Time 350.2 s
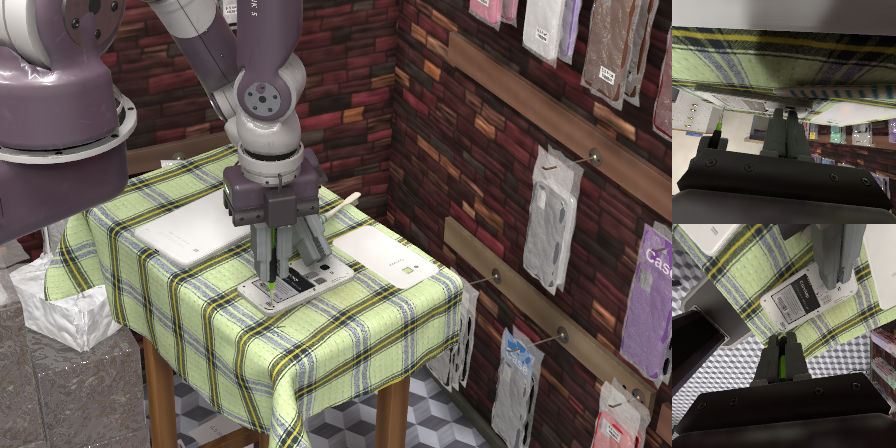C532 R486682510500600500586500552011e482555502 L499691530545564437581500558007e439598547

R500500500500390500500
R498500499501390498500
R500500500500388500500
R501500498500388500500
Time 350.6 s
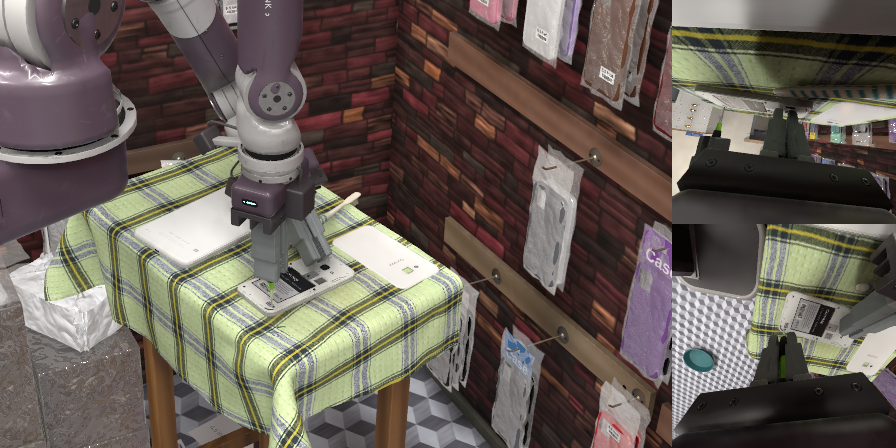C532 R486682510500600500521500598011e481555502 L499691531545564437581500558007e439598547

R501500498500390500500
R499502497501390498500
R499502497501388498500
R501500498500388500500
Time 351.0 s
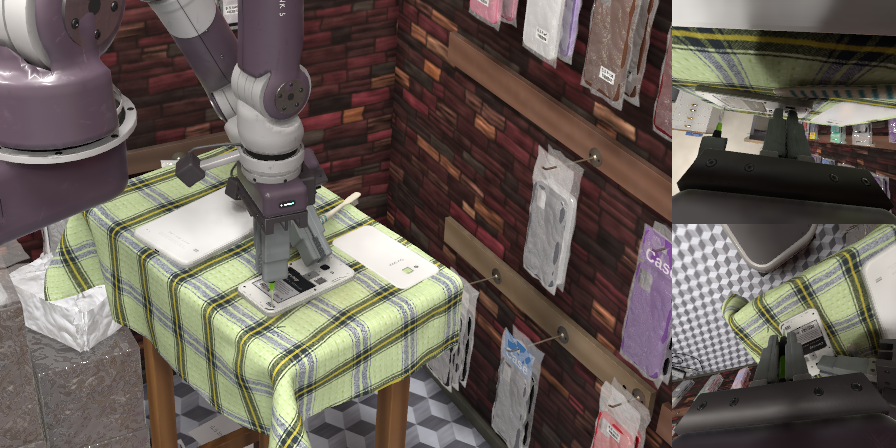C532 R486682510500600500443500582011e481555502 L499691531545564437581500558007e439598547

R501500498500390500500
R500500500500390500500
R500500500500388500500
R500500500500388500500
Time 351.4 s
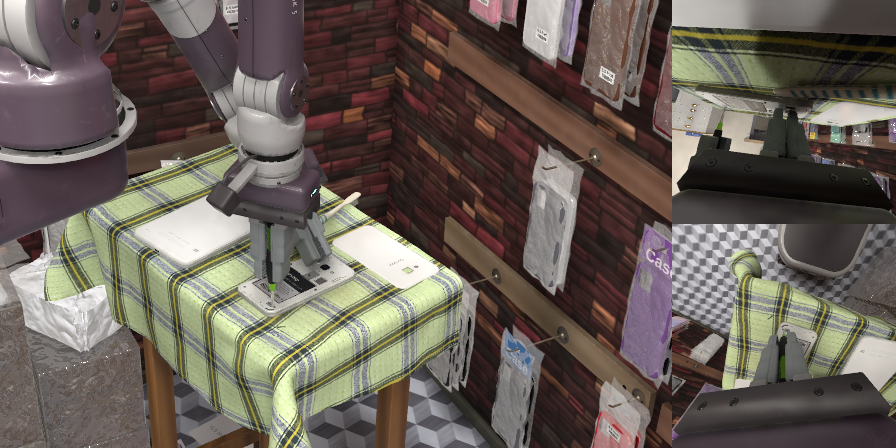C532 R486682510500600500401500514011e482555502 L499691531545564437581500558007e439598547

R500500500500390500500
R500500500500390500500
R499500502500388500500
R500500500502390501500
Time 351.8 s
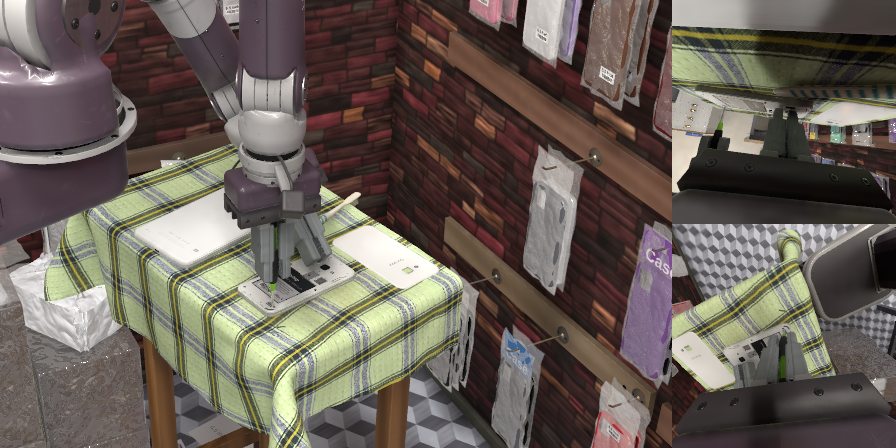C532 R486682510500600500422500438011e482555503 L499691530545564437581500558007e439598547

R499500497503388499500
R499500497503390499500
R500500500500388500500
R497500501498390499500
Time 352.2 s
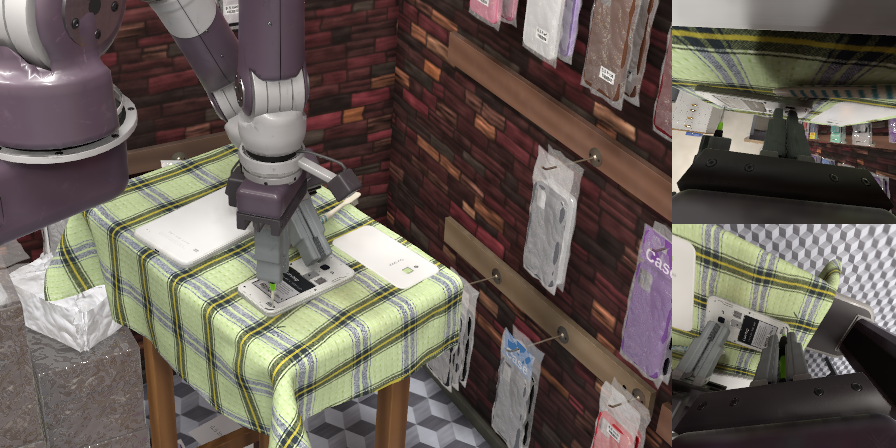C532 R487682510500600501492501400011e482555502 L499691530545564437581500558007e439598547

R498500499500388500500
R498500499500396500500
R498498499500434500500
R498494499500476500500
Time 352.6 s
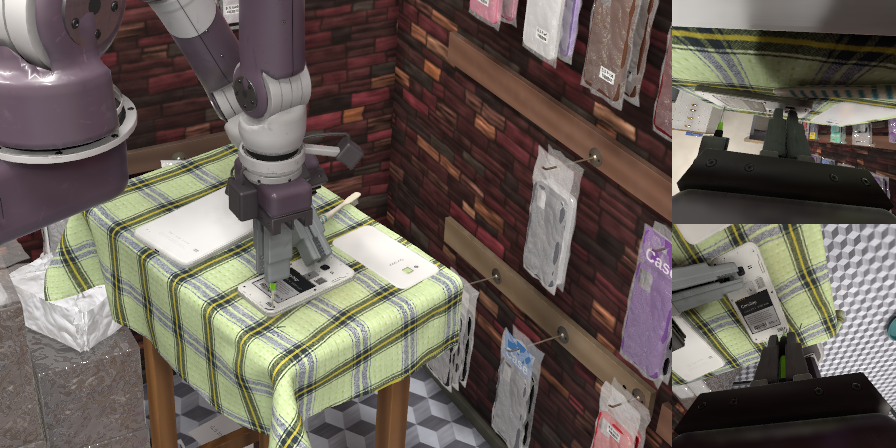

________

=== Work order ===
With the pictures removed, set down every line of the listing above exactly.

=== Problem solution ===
Time 350.2 s
C532 R486682510500600500586500552011e482555502 L499691530545564437581500558007e439598547

R500500500500390500500
R498500499501390498500
R500500500500388500500
R501500498500388500500
Time 350.6 s
C532 R486682510500600500521500598011e481555502 L499691531545564437581500558007e439598547

R501500498500390500500
R499502497501390498500
R499502497501388498500
R501500498500388500500
Time 351.0 s
C532 R486682510500600500443500582011e481555502 L499691531545564437581500558007e439598547

R501500498500390500500
R500500500500390500500
R500500500500388500500
R500500500500388500500
Time 351.4 s
C532 R486682510500600500401500514011e482555502 L499691531545564437581500558007e439598547

R500500500500390500500
R500500500500390500500
R499500502500388500500
R500500500502390501500
Time 351.8 s
C532 R486682510500600500422500438011e482555503 L499691530545564437581500558007e439598547

R499500497503388499500
R499500497503390499500
R500500500500388500500
R497500501498390499500
Time 352.2 s
C532 R487682510500600501492501400011e482555502 L499691530545564437581500558007e439598547

R498500499500388500500
R498500499500396500500
R498498499500434500500
R498494499500476500500
Time 352.6 s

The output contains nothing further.